Polycystic Ovarian Syndrome
Polycystic ovarian syndrome (PCOS) is a common endocrine disorder affecting 12-18% of women of reproductive age in Australia. It is one of the most common causes of female infertility. PCOS is characterised by a hormonal imbalance causing enlarged ovaries containing multiple cysts or follicles, with “multiple” being 12 or more follicles on each ovary. This results in problems with ovulation, including problems with the normal growth and release of eggs from the ovaries.
Who is at risk?
PCOS is most common in women of childbearing age, and is rare in post-menopausal women.
While the exact cause of PCOS is unknown, there are certain associations which appear to be involved in the risk of developing PCOS.
- Genetics: Women with a family history of PCOS are at a higher risk of developing it themselves.
- Insulin: Excessive insulin production, which occurs when a person is insulin-resistant, is present in a large proportion of women with PCOS. Insulin resistance can be genetic or the result of being overweight, or a combination of the two.
The symptoms of polycystic ovarian syndrome vary from person to person and depend upon the nature and severity of the condition. Symptoms can be broken down into four categories:
Periods & fertility:
- No periods or periods that are irregular, infrequent and/or heavy
- Immature eggs and lack of ovulation
- Multiple ovarian cysts
- Infertility or subfertility
Hair & skin
- Excess facial and/or body hair
- Scalp hair loss
- Darkened patches of skin
Mental & emotional health
- Mood changes
- Sleep apnoea
These symptoms individually or in small groups can indicate a variety of conditions; however, if you experience multiple symptoms listed above or suspect endometriosis, ask your doctor to investigate.
The diagnosis of polycystic ovarian syndrome involves taking a complete medical and family history, conducting a pelvic examination, undergoing pelvic imaging (ultrasound), and blood tests to detect hormone levels and in some cases glucose and cholesterol levels.
If severe endometriosis is suspected definitive diagnosis can be made through keyhole surgery where samples of extrauterine cell growth are taken and assessed in a lab to determine whether they are endometrium.
The treatment of polycystic ovarian syndrome is based on the symptoms and individual concerns such as infertility, irregular menstrual cycle, acne or obesity.
Both medications and surgical treatment can be used for the management of PCOS.
Infertility may be treated by fertility therapy, such as the prescription of ovulation-inducing drugs.
Oral contraceptives may be prescribed for the management of irregular menstrual cycles. Oral contraceptives effectively reduce the level of male hormone and are also effective in reducing excessive body hair growth.
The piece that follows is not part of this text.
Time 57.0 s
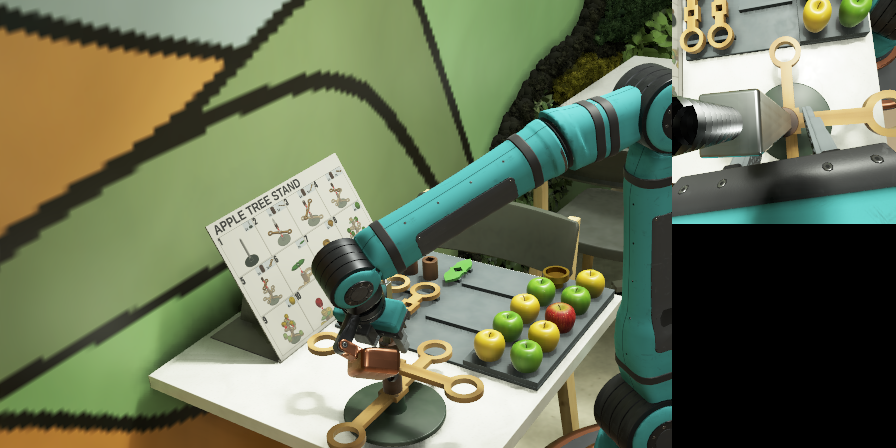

Lifestyle modifications and anti-diabetic medications may be prescribed for the management or prevention of insulin resistance, obesity and diabetes mellitus.
Surgery may be recommended in patients who do not respond to medications. Laparoscopic ovarian drilling, an outpatient surgical procedure, may be used to treat the condition and induce ovulation.
Patients with polycystic ovarian syndrome frequently develop other serious medical conditions such as diabetes mellitus, cardiovascular diseases, pregnancy induced high blood pressure (pre-eclampsia), miscarriage or premature delivery. These patients are also at risk of uterine cancer, anxiety or depression.